The main insight of the paper is the following. For a given POF and a fixed number of constituencies, the national party’s performance improves as the degree of regional voter heterogeneity increases. In the limit case, where the distribution is homogeneous within regions, the national party can at best do as well as the regional party of the larger region. This result is broadly consistent with intuition and evidence.

For example, in India, where regions are more heterogeneous, the national parties tend to do well (Ziegfeld, 2012) compared with countries like Canada and Spain, where the regions are more homogeneous, thereby leading to stronger regional parties (Lancaster and Lewis-Beck, 1989; Strmiska, 1997).

The opposite is true for regional parties. The regional parties do better in the homogeneous case than in the heterogeneous case. However, the regional party of the smaller region does better, comparatively, because the national party restricts all its attention to the larger region and shares half the constituencies in equilibrium.

The paper is organized as follows. We describe the model and give definitions in Section 2. In Section 3, we present the results for the homogeneous and heterogeneous regions cases separately. We follow with a discussion in Section 4. In Section 5, we consider the case of policy-motivated parties. Finally, conclusions are drawn. Proofs are given in the appendix.

2. The model

The set of voters is $N = {1, 2, \dots, n}$ . The policy space is an interval $X \subset ℝ$ . Voter i has ideal policy position (henceforth policy position) $x_{i} \in X$ . We assume, for simplicity, that the policy positions are distinct for all voters. The set of regions is $R = {R_{1}, R_{2}}$ . Each region has a finite number of constituencies. For convenience, we assume an odd number of constituencies in both regions. The set of parties is denoted $P$ . Let the set of voters’ policy positions be denoted $\bar{X}$ . A party $l \in P$ can choose a policy position $x (l) \in \bar{X}$ .¹¹

The set of constituencies of region j is denoted $R_{j}$ . The set of voters in a constituency $k \in R_{j}$ is denoted $R_{j}^{k}$ . For any two distinct regions j and $j^{'}$ , $R_{j} \cap R_{j^{'}} = \emptyset$ , and for any two distinct constituencies k and $k^{'}$ , $R_{j}^{k} \cap R_{j^{'}}^{k^{'}} = \emptyset$ for any j, $j^{'} \in R$ . The constituencies form a region, i.e. $⋃_{k \in j} R_{j}^{k} = R_{j}$ , for all $j \in R$ and regions form the country as a whole, i.e. $⋃_{j \in R} R_{j} = R$ . Each voter belongs to a constituency, i.e. $⋃_{j \in R}$ $($ $\cup_{k \in j} R_{j}^{k}$ ) $= N$ .

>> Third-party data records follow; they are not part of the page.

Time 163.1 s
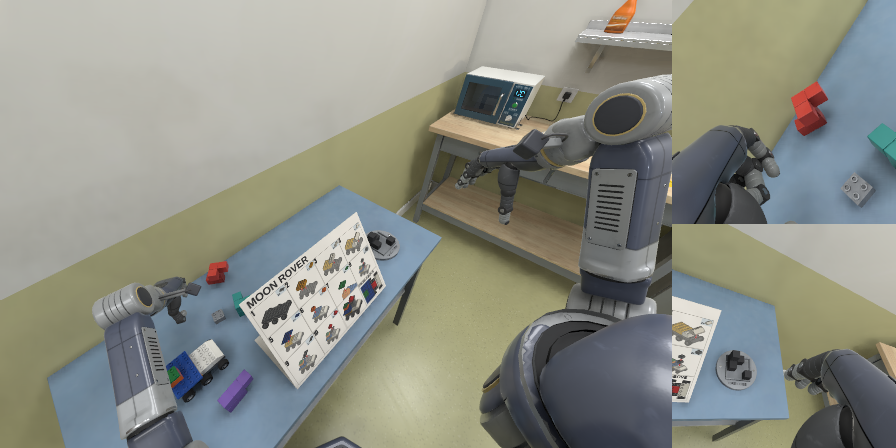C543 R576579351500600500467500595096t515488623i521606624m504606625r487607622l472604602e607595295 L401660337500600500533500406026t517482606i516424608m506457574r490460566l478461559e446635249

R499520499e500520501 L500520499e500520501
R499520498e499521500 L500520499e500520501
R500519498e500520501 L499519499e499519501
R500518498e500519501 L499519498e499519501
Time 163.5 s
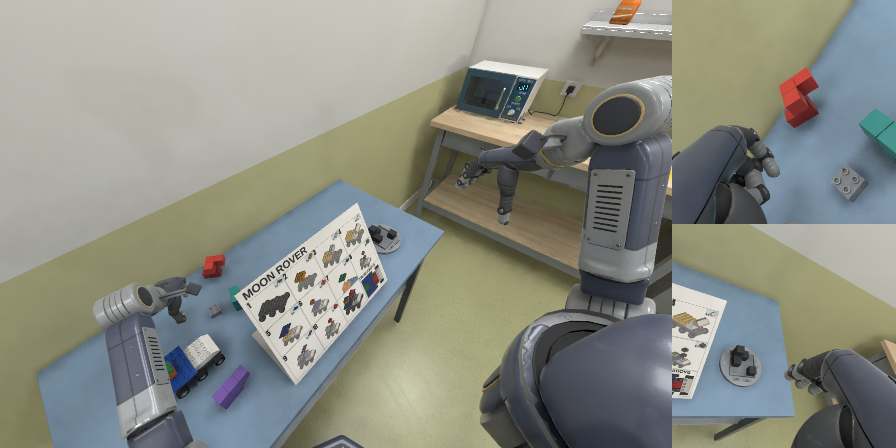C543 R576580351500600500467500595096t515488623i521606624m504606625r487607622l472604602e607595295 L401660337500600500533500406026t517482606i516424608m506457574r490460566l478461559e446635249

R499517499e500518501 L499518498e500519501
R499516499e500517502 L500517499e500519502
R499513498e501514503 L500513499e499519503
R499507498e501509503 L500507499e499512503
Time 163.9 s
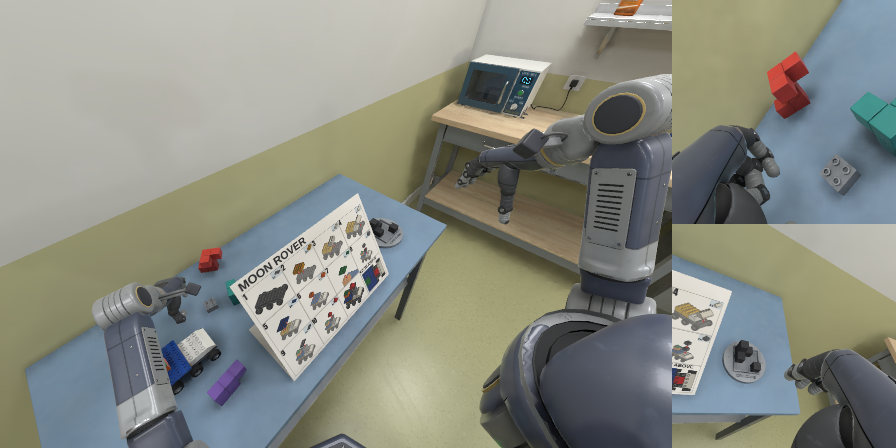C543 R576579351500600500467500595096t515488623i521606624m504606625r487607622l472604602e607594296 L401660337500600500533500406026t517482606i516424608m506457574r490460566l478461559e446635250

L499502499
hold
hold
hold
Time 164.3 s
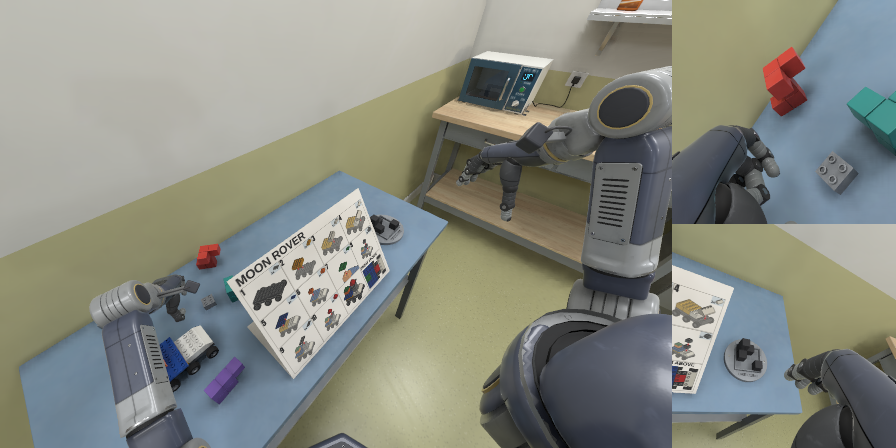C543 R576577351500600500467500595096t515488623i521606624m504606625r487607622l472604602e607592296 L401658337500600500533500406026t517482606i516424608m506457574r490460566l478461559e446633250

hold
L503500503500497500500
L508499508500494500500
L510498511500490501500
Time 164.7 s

There are two regional parties $S_{j}$ , the regional party of region $R_{j}$ , $j \in {1, 2}$ , and one national party N.¹² The set of parties a voter can vote for is denoted $I_{i}$ , i.e. $I_{i} = {S_{j}, N}$ if $i \in R_{j}$ for $j \in {1, 2}$ .

Therefore, the strategy of voter i, $v_{i} \in I_{i} \subseteq P$ is a vote for a party—either the national party or the regional party from the region to which voter i belongs. Therefore, regional parties can only win votes from their respective regions.

Voters have single-peaked preferences represented by concave utility functions $u_{i} : X \to ℝ$ . If a policy x is implemented, $u_{i} (x)$ is the utility of voter i from the policy x. Therefore, a voter can get a maximum utility of zero (if her own policy position is implemented).

We use the plurality rule at the constituency level. The party with the most votes in a constituency wins that constituency. The total number of constituencies won by party l is $V_{l} \in {0, 1, \dots, | R_{1} | + | R_{2} |}$ . Let V denote the tuple of seat shares, i.e. $V = {V_{l}}_{l \in P}$ . Let $\bar{V} = {0, 1, \dots, | R_{1} | + | R_{2} |}$ . A POF is a probability distribution ${P_{l} (V)}_{l \in P}$ over the set of policy positions chosen by the parties.

Definition 1 (Political outcome function (POF)). The POF is a function $P_{l} : {\bar{V}}^{3} \to X$ such that, for all $l \in P$ and $V \in {\bar{V}}^{3}$ :

$P_{l} (V) \geq 0$ .

$\sum_{l \in P} P_{l} (V) = 1$ .

We say that a POF is admissible if $[V_{l} > V_{l}^{'}] \Rightarrow [P_{l} (V_{l}, .) \geq P_{l} (V_{l}, .)]$ . Voters choose $v_{i}$ to maximize their expected payoff

π_{i} (v_{i}, v_{- i}) = - \sum_{l \in P} P_{l} (V (v_{i}, v_{- i})) u_{i} (x_{l}) for all i \in N

Therefore, POFs determine the outcome of the election and voters take this into account. We require that they are increasing in the number of constituencies won by each party. Suppose voter i is indifferent between voting for either of the two parties in $I_{i}$ . We assume that i votes for either of the two parties with equal probability.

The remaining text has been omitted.